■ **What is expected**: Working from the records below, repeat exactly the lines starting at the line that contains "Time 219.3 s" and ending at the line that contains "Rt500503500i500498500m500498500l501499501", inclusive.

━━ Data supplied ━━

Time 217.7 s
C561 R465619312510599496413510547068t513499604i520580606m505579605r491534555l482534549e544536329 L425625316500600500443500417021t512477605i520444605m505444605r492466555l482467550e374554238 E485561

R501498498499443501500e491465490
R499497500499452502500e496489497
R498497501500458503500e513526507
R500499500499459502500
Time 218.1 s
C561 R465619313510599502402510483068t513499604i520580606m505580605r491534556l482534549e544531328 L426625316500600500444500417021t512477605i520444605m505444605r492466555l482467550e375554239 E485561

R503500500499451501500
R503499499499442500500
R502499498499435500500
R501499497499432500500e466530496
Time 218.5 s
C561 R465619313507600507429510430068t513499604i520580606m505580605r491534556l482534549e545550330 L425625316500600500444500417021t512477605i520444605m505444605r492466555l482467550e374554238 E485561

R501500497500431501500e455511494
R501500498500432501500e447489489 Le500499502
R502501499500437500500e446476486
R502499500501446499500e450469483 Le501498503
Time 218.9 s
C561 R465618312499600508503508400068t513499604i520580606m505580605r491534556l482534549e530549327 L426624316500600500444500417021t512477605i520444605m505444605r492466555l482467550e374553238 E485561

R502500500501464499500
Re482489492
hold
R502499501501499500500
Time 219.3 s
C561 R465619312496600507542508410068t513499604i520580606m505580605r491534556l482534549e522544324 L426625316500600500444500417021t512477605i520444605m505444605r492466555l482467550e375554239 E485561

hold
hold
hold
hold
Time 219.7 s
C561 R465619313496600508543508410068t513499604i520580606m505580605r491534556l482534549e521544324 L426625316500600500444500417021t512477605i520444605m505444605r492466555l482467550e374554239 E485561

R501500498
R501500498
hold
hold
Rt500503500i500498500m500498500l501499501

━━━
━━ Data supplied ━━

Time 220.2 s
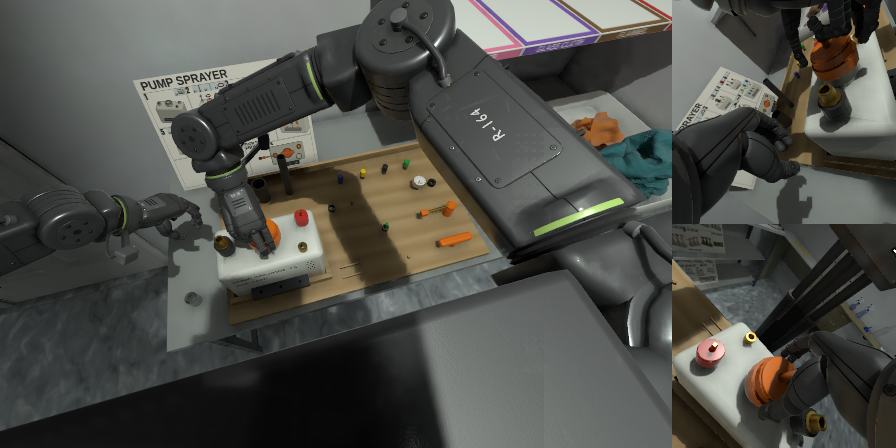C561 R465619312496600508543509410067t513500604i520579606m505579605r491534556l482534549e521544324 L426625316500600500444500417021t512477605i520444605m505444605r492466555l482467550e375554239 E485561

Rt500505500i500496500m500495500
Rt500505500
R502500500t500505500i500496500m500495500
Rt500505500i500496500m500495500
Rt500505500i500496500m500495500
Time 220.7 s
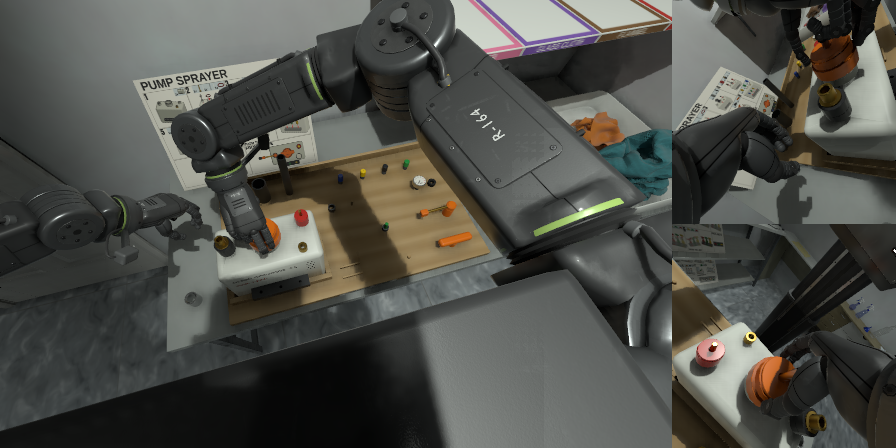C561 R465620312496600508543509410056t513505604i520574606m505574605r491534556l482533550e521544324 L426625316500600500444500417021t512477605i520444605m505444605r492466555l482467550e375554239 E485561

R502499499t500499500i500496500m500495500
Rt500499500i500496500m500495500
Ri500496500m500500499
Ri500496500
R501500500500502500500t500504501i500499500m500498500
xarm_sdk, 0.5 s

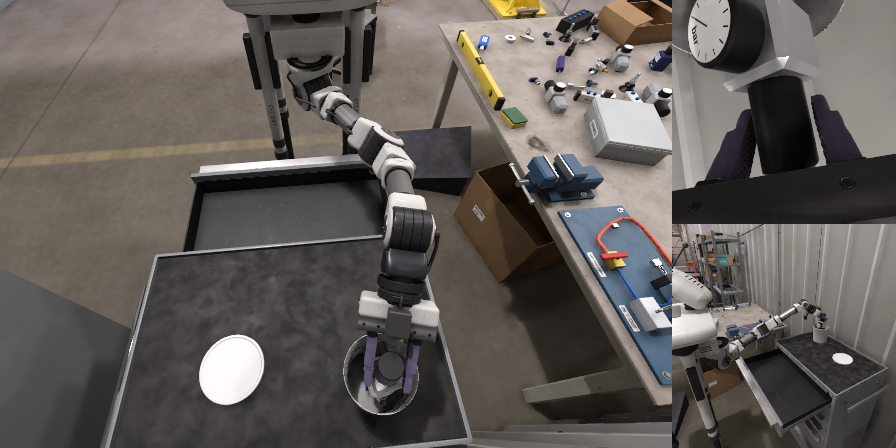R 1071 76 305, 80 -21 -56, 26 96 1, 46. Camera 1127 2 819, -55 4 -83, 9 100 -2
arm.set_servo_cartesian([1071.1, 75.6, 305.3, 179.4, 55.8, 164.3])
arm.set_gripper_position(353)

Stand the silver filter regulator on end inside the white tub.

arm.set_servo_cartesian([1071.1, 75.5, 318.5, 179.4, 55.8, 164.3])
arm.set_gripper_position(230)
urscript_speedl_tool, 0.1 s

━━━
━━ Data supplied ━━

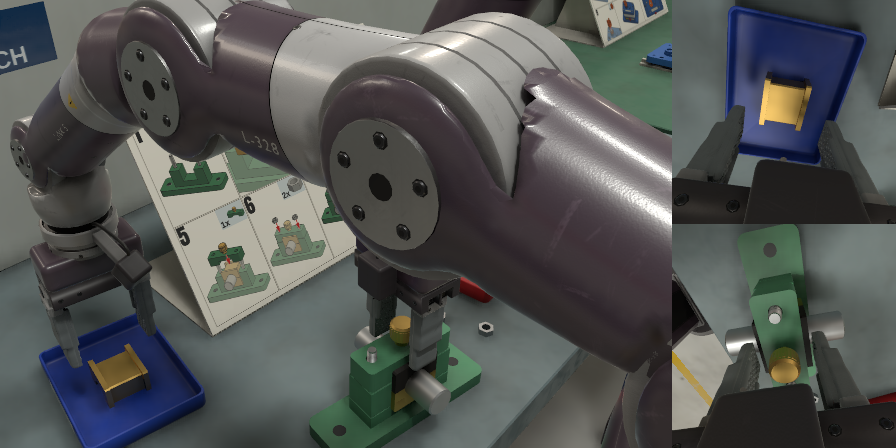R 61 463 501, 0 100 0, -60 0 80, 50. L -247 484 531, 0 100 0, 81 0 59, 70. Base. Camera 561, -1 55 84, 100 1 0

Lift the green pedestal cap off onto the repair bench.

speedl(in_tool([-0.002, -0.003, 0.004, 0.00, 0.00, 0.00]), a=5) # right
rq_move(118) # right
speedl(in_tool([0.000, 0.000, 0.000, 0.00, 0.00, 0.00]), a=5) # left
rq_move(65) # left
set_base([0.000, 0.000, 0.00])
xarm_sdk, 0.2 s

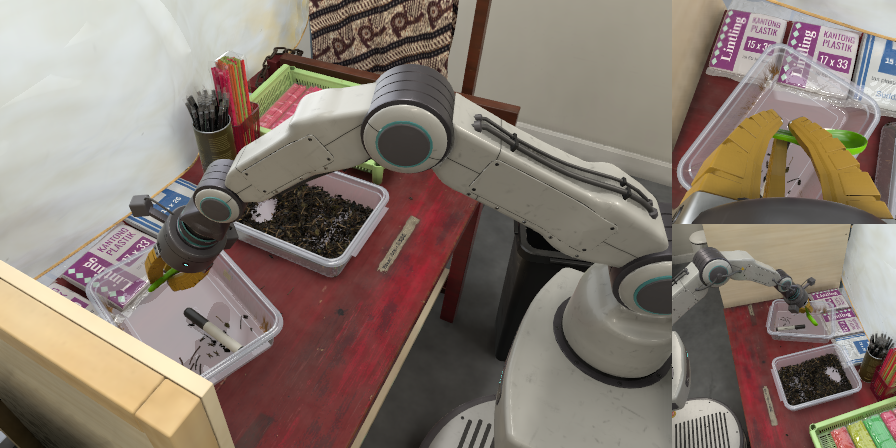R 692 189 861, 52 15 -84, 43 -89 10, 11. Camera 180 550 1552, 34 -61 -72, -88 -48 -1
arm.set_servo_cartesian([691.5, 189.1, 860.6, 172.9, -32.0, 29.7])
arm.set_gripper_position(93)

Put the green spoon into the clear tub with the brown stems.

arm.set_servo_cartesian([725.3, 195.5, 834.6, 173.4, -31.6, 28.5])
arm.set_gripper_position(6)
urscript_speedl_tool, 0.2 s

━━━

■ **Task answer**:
Time 219.3 s
C561 R465619312496600507542508410068t513499604i520580606m505580605r491534556l482534549e522544324 L426625316500600500444500417021t512477605i520444605m505444605r492466555l482467550e375554239 E485561

hold
hold
hold
hold
Time 219.7 s
C561 R465619313496600508543508410068t513499604i520580606m505580605r491534556l482534549e521544324 L426625316500600500444500417021t512477605i520444605m505444605r492466555l482467550e374554239 E485561

R501500498
R501500498
hold
hold
Rt500503500i500498500m500498500l501499501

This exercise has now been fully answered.